You're supposed to eat the bugs.

Can't get more organic than that.

Reply to
Dan Espen

I have to disagree.

With wild eyes and maniacal laughter, I have to, I must, *squish these bugs!* Can't get any more natural than that.

-T

Okay, I don't really know if these bugs parents were married or not, not ...

Reply to
Todd

What color are those bugs... if they're black those mothers don't know who's their daddy. LOL

Reply to
Brooklyn1

***Maybe it IS time to find another provider that does allow kill- filing. It's a lot of trouble, but... !!!

HB

Reply to
Higgs Boson

So, Shelly has moved on from hating Christians, and women to hating people of color? Golly, where will Shelly's alcoholic fueled insanity lead to next; people better looking , and smarter than he is? Oh, wait, that would be women, Christians, Muslims, Buddhists, Jews, people of color, tall people, short people, thin people, over weight people, people with hair, people without hair, indigenous people, non-indigenous people, democrats, independents, preschoolers, real farmers . . . . . . .

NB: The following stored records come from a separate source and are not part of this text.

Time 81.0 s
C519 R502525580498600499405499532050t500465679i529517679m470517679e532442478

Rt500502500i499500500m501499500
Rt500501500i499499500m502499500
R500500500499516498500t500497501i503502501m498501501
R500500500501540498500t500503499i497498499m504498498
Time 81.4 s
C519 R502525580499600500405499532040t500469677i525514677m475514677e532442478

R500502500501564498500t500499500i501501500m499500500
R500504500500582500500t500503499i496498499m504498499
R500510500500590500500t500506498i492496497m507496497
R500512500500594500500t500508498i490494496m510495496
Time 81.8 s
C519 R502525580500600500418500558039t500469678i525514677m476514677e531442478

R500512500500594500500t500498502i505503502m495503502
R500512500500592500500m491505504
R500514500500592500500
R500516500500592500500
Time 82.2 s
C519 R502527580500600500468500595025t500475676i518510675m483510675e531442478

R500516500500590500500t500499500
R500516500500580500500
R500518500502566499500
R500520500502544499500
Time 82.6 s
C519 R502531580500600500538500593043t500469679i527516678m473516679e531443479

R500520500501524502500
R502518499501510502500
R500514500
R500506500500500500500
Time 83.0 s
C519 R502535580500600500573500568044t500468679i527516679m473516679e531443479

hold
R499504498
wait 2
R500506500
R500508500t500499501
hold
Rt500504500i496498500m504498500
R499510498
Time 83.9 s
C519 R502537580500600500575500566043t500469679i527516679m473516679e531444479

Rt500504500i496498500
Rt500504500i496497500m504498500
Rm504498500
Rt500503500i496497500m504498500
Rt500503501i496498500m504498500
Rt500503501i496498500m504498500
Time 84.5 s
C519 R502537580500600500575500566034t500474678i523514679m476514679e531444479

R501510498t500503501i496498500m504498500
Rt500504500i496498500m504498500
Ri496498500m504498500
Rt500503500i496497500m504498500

It's not the ISP, it's the newsreader.

Reply to
Billy

Hi All,

Follow up. I have been looking for these little critters and can not find them, until today when I harvested another Zuke. Underneath the zuke were about 15 on then. They were close to each other, but not touching each other. They squish green guts. (They are all dead.)

They were all gray with black legs. About 1/8 long. They looked like funnels: legs on the big side. Their noses were not attached to the zuke.

They do not seem to be harming anything (yet). They don't like any other part of the plant. Just the underside of the zuke.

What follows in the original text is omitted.